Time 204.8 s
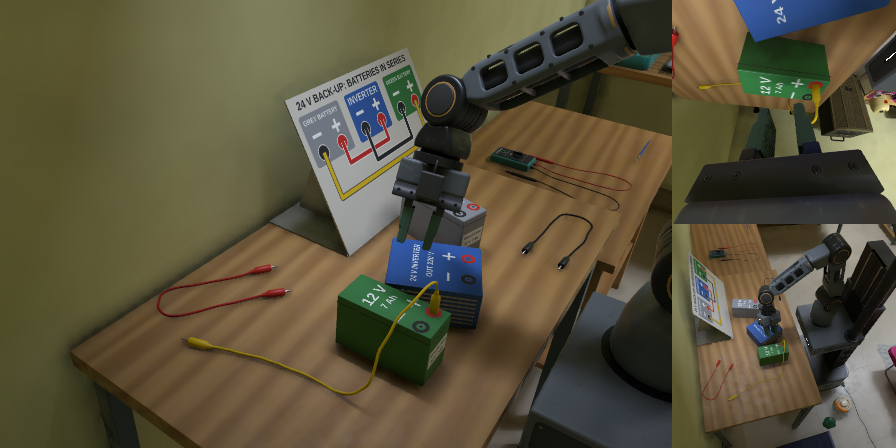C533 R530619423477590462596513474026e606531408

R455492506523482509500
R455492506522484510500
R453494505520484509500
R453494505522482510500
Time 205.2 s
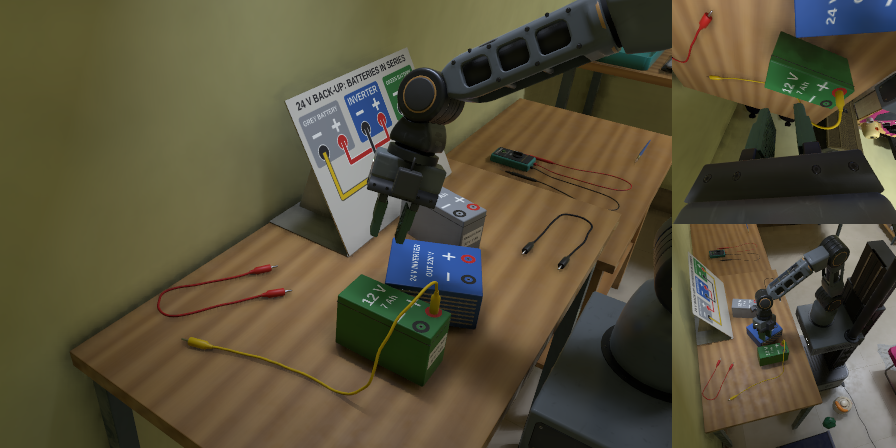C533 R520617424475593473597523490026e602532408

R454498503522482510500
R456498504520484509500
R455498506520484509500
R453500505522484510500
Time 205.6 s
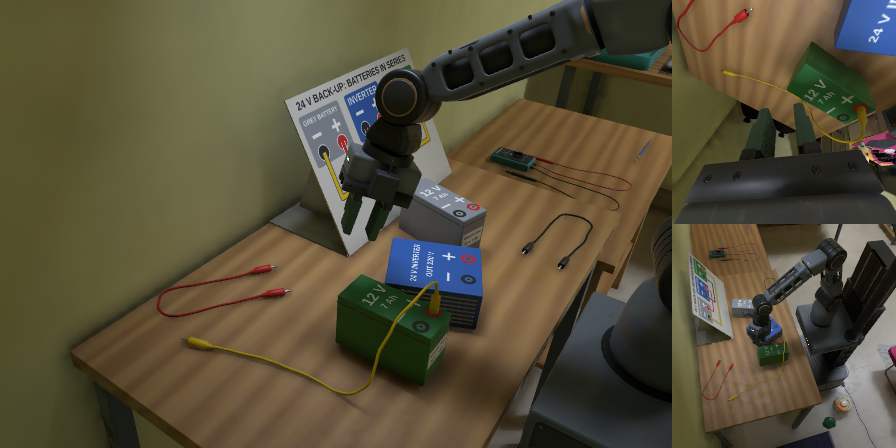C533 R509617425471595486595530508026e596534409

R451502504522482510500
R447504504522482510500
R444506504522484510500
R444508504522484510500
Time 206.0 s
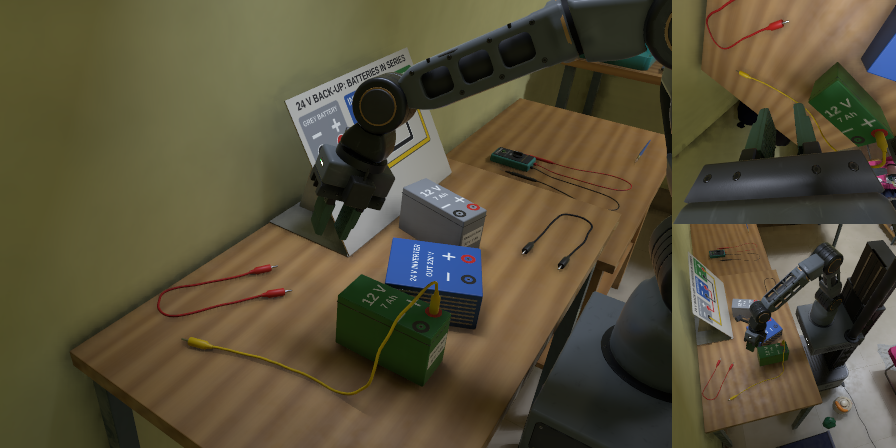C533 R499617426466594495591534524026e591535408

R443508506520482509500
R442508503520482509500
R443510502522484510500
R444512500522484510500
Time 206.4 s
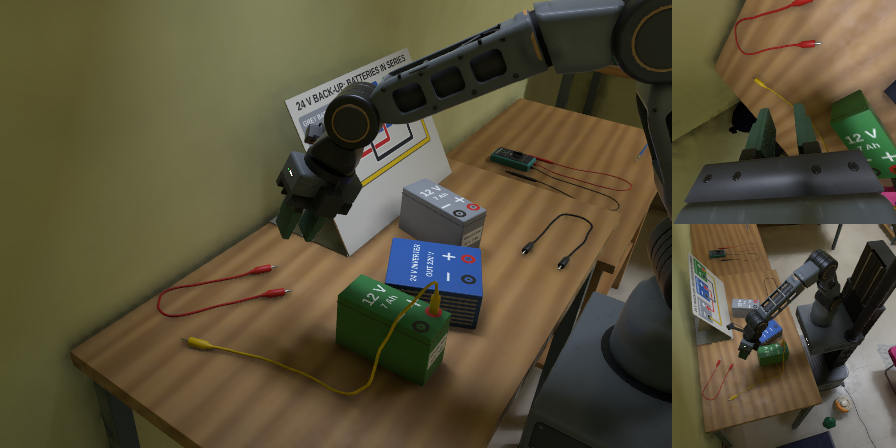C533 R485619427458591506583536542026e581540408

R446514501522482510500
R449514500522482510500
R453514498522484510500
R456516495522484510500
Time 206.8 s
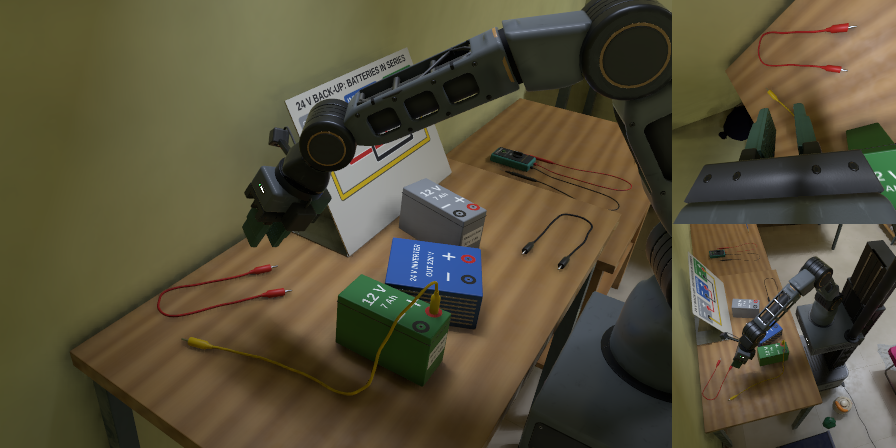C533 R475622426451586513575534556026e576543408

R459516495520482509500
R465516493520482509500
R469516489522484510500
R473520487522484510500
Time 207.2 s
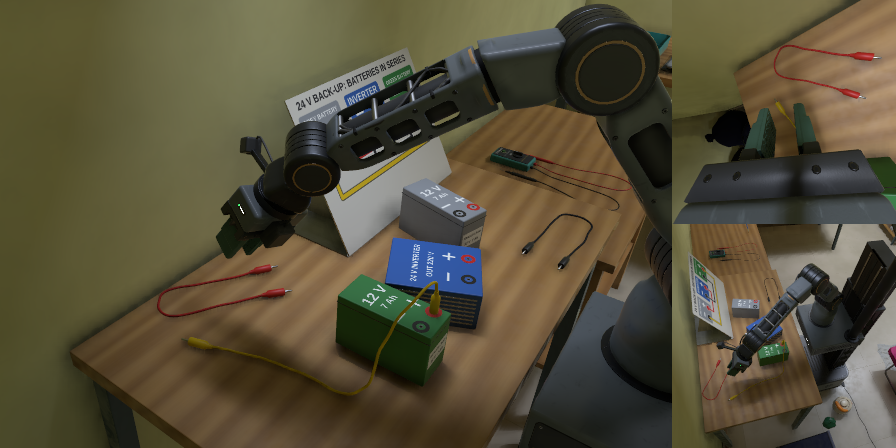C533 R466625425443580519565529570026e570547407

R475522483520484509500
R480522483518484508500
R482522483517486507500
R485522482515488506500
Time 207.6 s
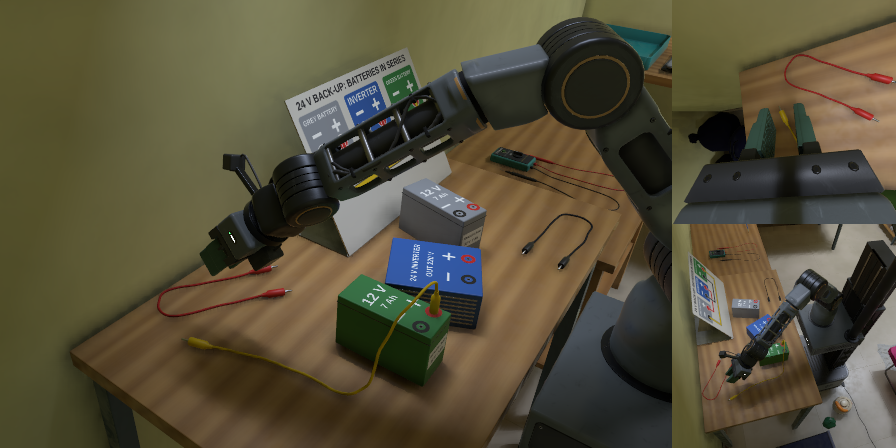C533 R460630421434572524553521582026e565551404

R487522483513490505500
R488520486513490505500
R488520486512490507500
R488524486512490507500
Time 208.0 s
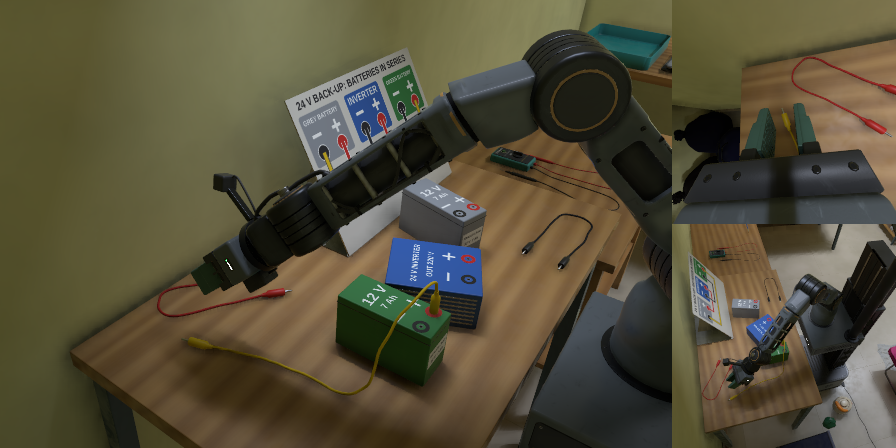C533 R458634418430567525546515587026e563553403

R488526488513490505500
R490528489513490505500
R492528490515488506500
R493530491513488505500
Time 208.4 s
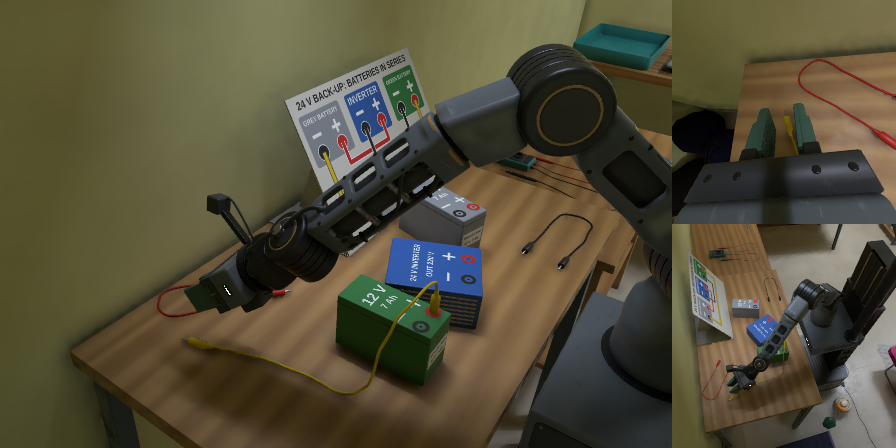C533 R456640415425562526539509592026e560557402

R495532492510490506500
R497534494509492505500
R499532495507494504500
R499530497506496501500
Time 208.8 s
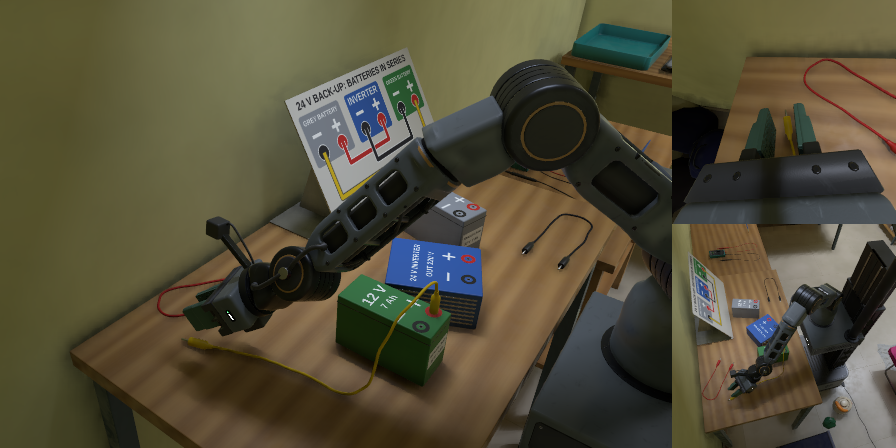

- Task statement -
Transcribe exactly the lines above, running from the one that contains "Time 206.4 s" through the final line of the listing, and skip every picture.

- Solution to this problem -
Time 206.4 s
C533 R485619427458591506583536542026e581540408

R446514501522482510500
R449514500522482510500
R453514498522484510500
R456516495522484510500
Time 206.8 s
C533 R475622426451586513575534556026e576543408

R459516495520482509500
R465516493520482509500
R469516489522484510500
R473520487522484510500
Time 207.2 s
C533 R466625425443580519565529570026e570547407

R475522483520484509500
R480522483518484508500
R482522483517486507500
R485522482515488506500
Time 207.6 s
C533 R460630421434572524553521582026e565551404

R487522483513490505500
R488520486513490505500
R488520486512490507500
R488524486512490507500
Time 208.0 s
C533 R458634418430567525546515587026e563553403

R488526488513490505500
R490528489513490505500
R492528490515488506500
R493530491513488505500
Time 208.4 s
C533 R456640415425562526539509592026e560557402

R495532492510490506500
R497534494509492505500
R499532495507494504500
R499530497506496501500
Time 208.8 s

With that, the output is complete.